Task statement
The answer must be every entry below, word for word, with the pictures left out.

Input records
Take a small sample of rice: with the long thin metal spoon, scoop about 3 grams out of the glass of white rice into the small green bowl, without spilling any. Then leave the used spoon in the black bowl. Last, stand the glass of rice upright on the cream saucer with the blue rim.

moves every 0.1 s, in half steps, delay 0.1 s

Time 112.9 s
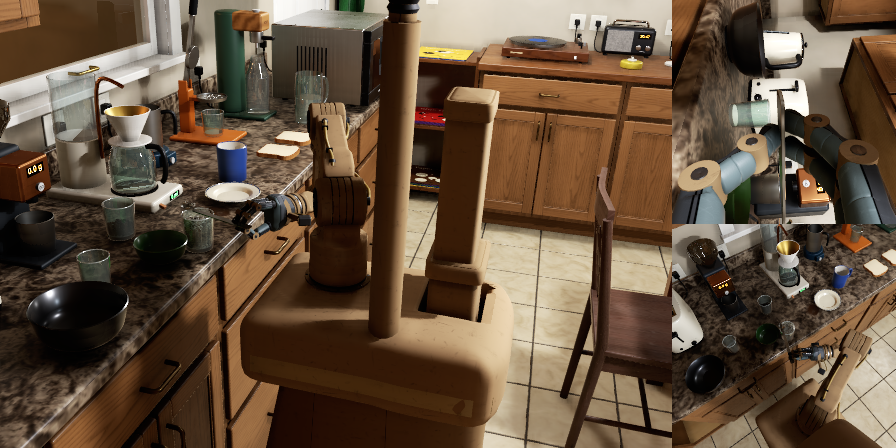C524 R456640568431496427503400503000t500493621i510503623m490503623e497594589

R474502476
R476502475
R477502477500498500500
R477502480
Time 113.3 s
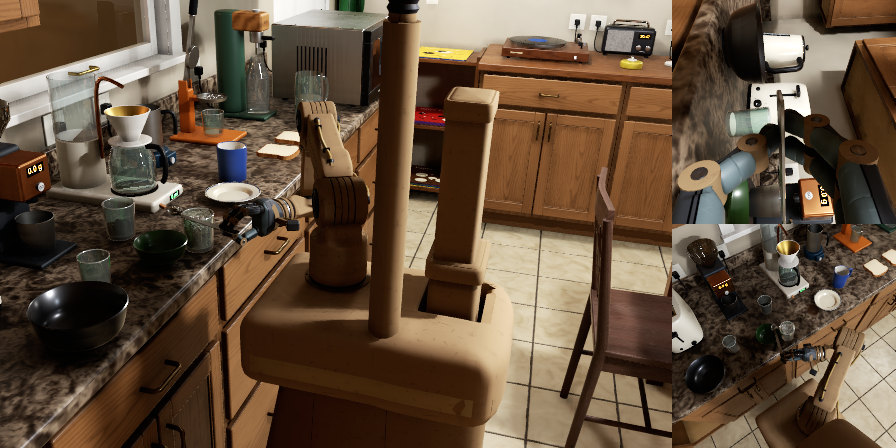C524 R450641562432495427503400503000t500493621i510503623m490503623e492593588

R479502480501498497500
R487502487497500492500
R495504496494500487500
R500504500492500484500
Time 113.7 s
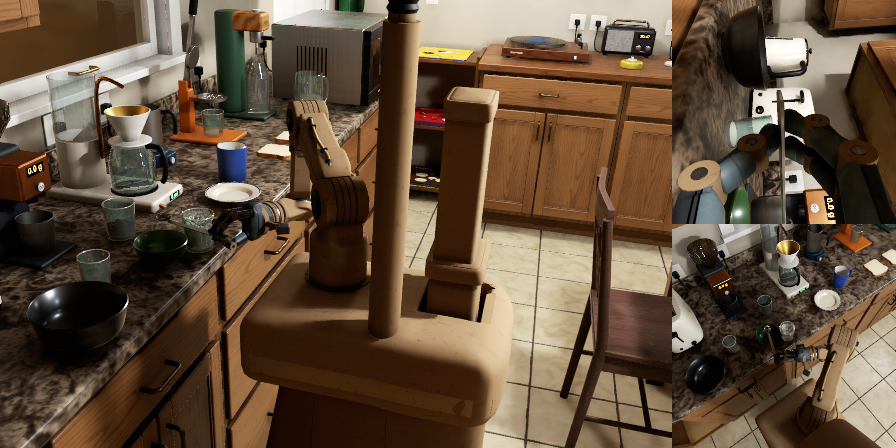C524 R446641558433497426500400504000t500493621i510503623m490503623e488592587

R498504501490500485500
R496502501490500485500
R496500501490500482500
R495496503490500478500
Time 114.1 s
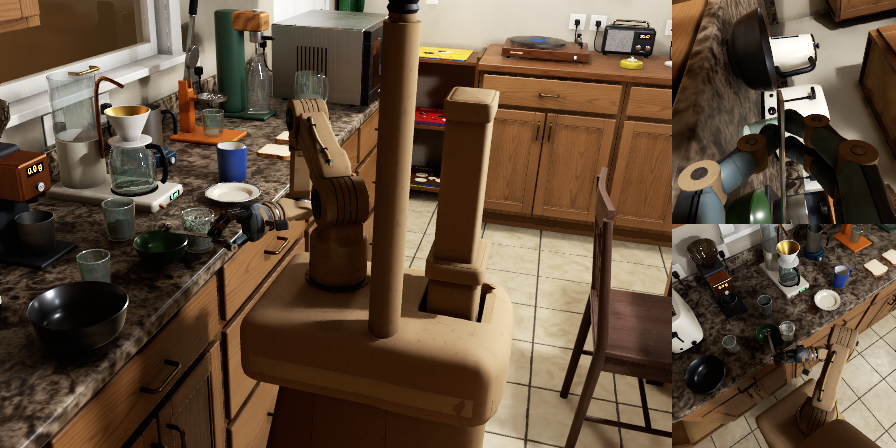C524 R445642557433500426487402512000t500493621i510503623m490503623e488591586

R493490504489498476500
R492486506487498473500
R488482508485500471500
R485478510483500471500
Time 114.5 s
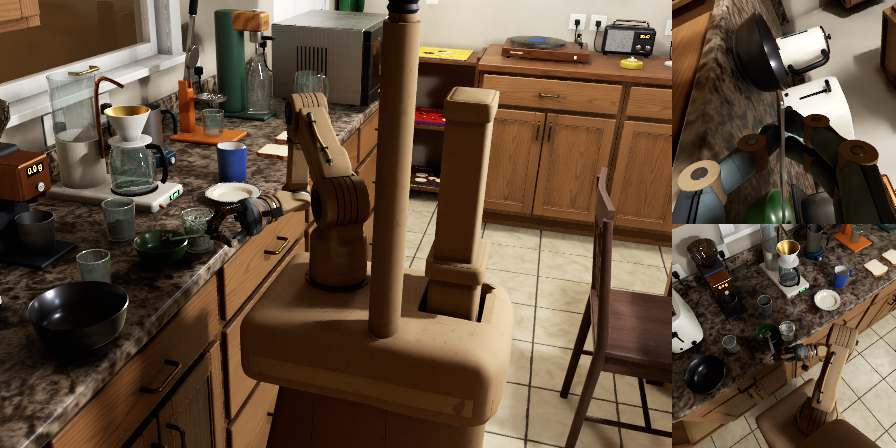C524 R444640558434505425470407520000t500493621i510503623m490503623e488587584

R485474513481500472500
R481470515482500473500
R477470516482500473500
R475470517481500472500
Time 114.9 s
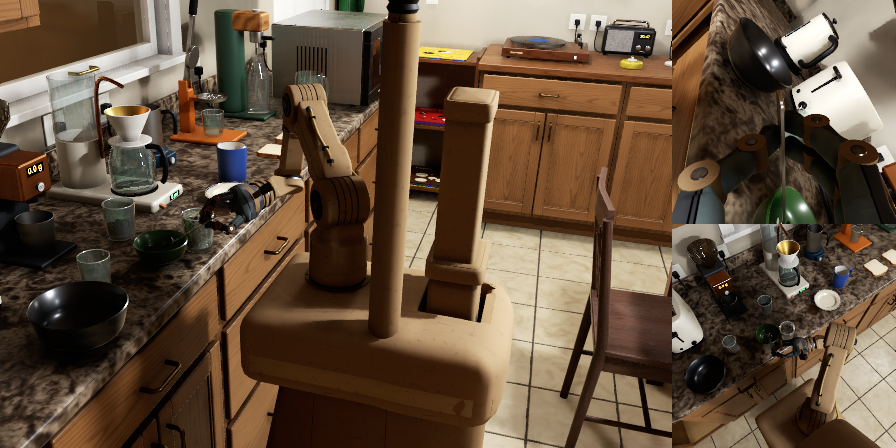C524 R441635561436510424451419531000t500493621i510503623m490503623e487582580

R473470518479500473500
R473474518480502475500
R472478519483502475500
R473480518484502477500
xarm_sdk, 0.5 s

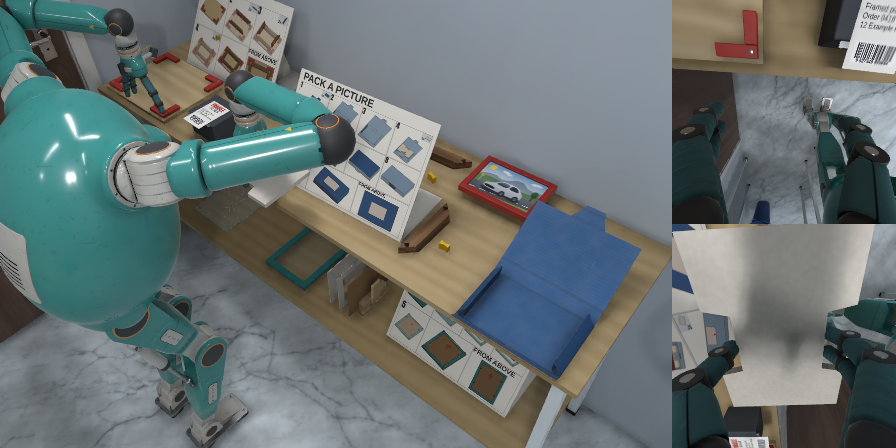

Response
Take a small sample of rice: with the long thin metal spoon, scoop about 3 grams out of the glass of white rice into the small green bowl, without spilling any. Then leave the used spoon in the black bowl. Last, stand the glass of rice upright on the cream saucer with the blue rim.

moves every 0.1 s, in half steps, delay 0.1 s

Time 112.9 s
C524 R456640568431496427503400503000t500493621i510503623m490503623e497594589

R474502476
R476502475
R477502477500498500500
R477502480
Time 113.3 s
C524 R450641562432495427503400503000t500493621i510503623m490503623e492593588

R479502480501498497500
R487502487497500492500
R495504496494500487500
R500504500492500484500
Time 113.7 s
C524 R446641558433497426500400504000t500493621i510503623m490503623e488592587

R498504501490500485500
R496502501490500485500
R496500501490500482500
R495496503490500478500
Time 114.1 s
C524 R445642557433500426487402512000t500493621i510503623m490503623e488591586

R493490504489498476500
R492486506487498473500
R488482508485500471500
R485478510483500471500
Time 114.5 s
C524 R444640558434505425470407520000t500493621i510503623m490503623e488587584

R485474513481500472500
R481470515482500473500
R477470516482500473500
R475470517481500472500
Time 114.9 s
C524 R441635561436510424451419531000t500493621i510503623m490503623e487582580

R473470518479500473500
R473474518480502475500
R472478519483502475500
R473480518484502477500
xarm_sdk, 0.5 s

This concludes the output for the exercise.